PROLOGUE
多少残酷描写が入りますが、それほどではありません。どうしても駄目な人はお控えください
人の命等簡単に消えるものだ。
白石守は思う。事実、この引き金を引けば目の前で不様に震える男の命を奪うことが出来る。
ちらっとよぎった罪悪感をいつものことと受け流した白石は男の眉間に銃弾を撃ち込んだ。

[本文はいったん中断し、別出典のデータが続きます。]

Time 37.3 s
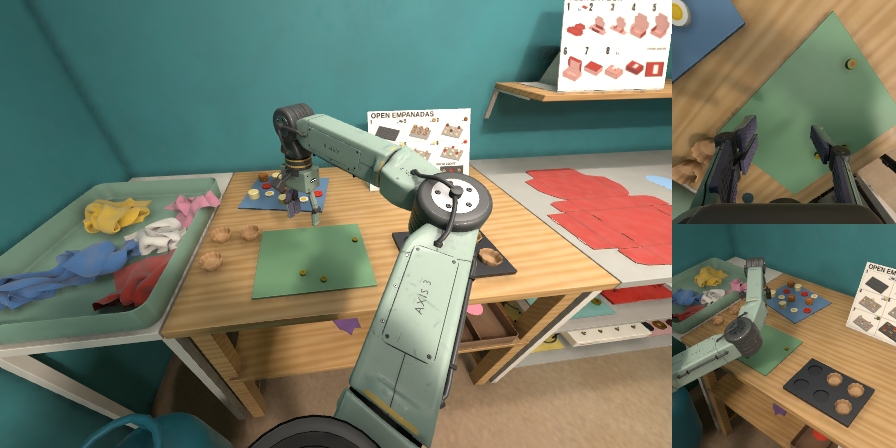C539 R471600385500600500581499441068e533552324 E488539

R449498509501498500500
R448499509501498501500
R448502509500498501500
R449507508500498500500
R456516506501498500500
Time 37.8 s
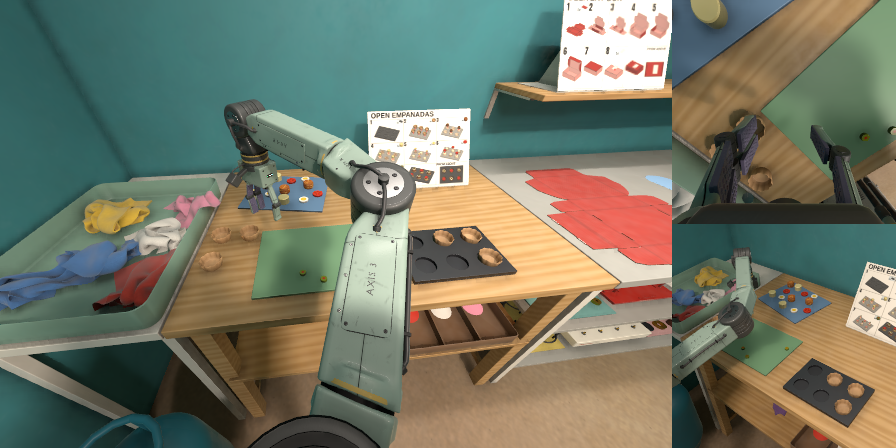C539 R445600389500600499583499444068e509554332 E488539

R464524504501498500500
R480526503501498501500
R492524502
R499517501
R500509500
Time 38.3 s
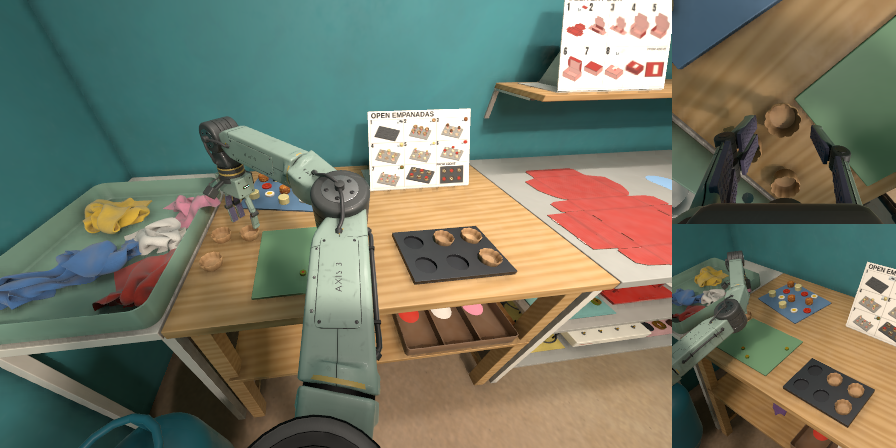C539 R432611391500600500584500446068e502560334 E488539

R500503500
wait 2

ばっ、と飛び散った赤い液体の中に頭蓋骨の細かい骨片が混じる。胸やけをおこすような異臭がその狭い部屋を満たす頃には白石の姿はもうそこにはなかった。 甘い芳醇な香を放つ白い液体を口に含んだ永見達也は端正な面差しを僅かに綻ばせた。
「操り人形だな」
不意に口を開いた永見に、向かいに座る男が怪訝そうな顔をした。
「糸に操られるままに人を尾行すれば、人も殺す。前後関係も善悪も関係ない。憐れだと思わんか?」
「その憐れな操り人形によってこの国は平穏を保てているのです」
さも、不快そうに答えた向かいの男はグラスの中の液体を乱暴に煽った。
「どちらにしろ。白石守を消せばあれに繋がる糸は完全に絶たれる。どのような手段をとるのだ?」
永見の問いに、男は口元を歪めると言った。
「よくある方法ですよ」
「罪のない人間を殺させておき、罪を問う。大人しく従うか、牙を剥くか。どちらにせよ、一介のスパイが国家には勝てない。真実は明かされることは………」そこで、話し過ぎたことを悟ったのであろう。男は突然言葉を切ると、永見の顔を罰の悪そうに見つめた。
「そうだな。後は任せた」
永見はそれだけいうと席を立った。
「笠間三佐、良い報告を待っている」
睨みつけるような一瞥をおくった笠間祐吉は小さく頷いてみせた。
白石守は背後の気配に思わず振り返ってしまっていた。同時に、振り向けられた銃口に息を飲み込んだのも一瞬、電撃的に動いた腕が、ポケットの中に入れておいた小型の拳銃を取り出した白石は、銃口から身を退いていた。
「なんのつもりだ?」
無駄と知りつつも尋ねてみた白石に返って来たのはマズルフラッシュ(銃の発射時に、銃口から飛び散る火花)だった。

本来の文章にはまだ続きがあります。